Did you update the system recently? Did you change anything in your box?

Regards!

stevensedory · January 26, 2018, 6:30pm

Yes.

We recently read that on proxmox, which is where we have about 10 FreePBX distro VMs, the default processor type “kvm64” is essentially equivalent to a Pentium 4 in it’s CPU flag set.

We changed all our VMs to the “host” processor type, as we aren’t doing live migrations. We saw a huge drop in CPU load on all processes within the VMs after we did this.

Probably four hours later, all these FRACKs started, but just on one of the 10 VMs.

As I mentioned near or at the top of this post, we have only had this issue on servers that use TCP for SIP, and a non standard port (not 5060). Our UDP servers have never had the issue. That said, from the several months of research and feedback from experts, that shouldn’t matter. We strongly prefer TCP and the non standard port for security and NAT traversal.

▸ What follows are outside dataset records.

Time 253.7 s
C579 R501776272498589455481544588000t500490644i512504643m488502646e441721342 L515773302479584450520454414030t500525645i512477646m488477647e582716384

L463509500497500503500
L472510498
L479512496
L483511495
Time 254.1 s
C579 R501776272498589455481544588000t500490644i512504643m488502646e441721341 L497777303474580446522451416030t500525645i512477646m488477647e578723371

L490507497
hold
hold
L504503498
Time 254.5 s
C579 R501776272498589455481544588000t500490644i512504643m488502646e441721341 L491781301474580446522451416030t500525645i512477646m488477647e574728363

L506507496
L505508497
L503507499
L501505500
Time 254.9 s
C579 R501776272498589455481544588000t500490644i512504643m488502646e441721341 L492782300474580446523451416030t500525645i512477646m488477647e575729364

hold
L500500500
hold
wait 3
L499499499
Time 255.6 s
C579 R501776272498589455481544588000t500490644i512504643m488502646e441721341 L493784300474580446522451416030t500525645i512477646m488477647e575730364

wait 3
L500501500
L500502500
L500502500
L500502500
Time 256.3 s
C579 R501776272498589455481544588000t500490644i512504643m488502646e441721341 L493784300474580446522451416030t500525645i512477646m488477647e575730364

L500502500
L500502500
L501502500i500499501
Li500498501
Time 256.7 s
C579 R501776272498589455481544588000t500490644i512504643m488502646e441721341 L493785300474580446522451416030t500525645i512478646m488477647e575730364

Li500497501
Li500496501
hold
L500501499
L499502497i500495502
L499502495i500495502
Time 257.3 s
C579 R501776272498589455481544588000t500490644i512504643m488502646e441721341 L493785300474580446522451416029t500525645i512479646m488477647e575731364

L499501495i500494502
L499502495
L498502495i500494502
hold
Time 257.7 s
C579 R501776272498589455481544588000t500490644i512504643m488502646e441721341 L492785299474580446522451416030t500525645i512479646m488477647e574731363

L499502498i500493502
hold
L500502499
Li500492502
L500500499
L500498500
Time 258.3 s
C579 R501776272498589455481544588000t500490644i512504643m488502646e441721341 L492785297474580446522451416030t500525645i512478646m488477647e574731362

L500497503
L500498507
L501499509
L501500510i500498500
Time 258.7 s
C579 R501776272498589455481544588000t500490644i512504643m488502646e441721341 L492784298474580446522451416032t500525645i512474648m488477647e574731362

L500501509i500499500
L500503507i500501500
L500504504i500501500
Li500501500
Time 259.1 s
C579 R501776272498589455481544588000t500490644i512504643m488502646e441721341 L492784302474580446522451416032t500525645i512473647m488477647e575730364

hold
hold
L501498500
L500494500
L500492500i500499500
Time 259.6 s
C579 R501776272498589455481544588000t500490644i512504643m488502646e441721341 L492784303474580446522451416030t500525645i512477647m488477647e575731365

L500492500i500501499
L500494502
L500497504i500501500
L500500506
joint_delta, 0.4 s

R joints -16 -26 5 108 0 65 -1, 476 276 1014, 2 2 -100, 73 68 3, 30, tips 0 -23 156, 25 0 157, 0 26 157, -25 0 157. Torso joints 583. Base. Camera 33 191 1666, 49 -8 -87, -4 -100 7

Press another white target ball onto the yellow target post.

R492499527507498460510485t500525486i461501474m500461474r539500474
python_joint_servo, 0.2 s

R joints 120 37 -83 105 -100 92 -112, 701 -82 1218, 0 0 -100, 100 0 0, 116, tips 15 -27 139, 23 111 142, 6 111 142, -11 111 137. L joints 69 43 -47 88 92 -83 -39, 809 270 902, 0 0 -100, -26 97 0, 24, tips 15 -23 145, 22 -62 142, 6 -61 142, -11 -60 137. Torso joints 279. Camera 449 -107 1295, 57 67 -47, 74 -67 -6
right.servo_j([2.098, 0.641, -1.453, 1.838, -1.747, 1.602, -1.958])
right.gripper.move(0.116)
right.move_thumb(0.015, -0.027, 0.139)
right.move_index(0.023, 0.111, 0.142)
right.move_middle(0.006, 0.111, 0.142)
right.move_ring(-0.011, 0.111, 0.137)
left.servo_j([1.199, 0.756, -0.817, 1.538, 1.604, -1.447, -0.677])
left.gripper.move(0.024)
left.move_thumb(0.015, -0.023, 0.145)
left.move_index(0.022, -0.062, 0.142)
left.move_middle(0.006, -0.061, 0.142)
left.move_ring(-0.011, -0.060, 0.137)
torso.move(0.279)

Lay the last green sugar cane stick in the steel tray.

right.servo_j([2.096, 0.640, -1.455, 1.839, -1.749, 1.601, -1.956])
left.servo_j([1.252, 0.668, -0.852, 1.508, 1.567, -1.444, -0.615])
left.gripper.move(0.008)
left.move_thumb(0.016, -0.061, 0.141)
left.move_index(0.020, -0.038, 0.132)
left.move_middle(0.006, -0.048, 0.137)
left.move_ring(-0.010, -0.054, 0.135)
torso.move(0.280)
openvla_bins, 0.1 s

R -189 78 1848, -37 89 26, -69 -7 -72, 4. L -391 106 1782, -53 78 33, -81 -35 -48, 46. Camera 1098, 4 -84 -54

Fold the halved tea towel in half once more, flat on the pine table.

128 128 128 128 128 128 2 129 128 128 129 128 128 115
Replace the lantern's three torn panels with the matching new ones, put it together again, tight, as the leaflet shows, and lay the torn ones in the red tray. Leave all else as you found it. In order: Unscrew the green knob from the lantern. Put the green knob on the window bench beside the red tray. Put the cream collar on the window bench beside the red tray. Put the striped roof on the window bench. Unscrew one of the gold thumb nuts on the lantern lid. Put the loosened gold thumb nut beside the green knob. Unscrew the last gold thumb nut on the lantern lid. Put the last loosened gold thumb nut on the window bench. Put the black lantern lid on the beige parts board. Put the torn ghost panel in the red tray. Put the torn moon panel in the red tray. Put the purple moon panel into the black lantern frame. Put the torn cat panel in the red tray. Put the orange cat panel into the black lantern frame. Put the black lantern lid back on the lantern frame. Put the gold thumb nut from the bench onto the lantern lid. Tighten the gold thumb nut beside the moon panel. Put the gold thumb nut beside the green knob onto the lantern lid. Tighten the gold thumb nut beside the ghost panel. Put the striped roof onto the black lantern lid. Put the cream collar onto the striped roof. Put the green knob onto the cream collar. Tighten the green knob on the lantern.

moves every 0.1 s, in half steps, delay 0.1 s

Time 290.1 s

EDIT: Also, eight or so others of the VMs are setup the same way as the one that crashed, and on the same proxmox host.

CORRECTION: the FRACKs started a little over a day after the processor type change. However, non of the other VMs are having this issue.

stevensedory · January 26, 2018, 9:50pm

So ya, we just keep getting these several times a minute. That said, is there something we can look at or monitor that would help identify the cause, since better backtraces isn’t working?

tm1000 · January 26, 2018, 10:10pm

Better Backtraces IS working. It is compiled into Asterisk as described on their wiki and has been cross referenced by two former Digium employees.

stevensedory · January 26, 2018, 10:48pm

So are we alone it ours not showing proper backtrace information? Or is this true for everyone on the FreePBX distro?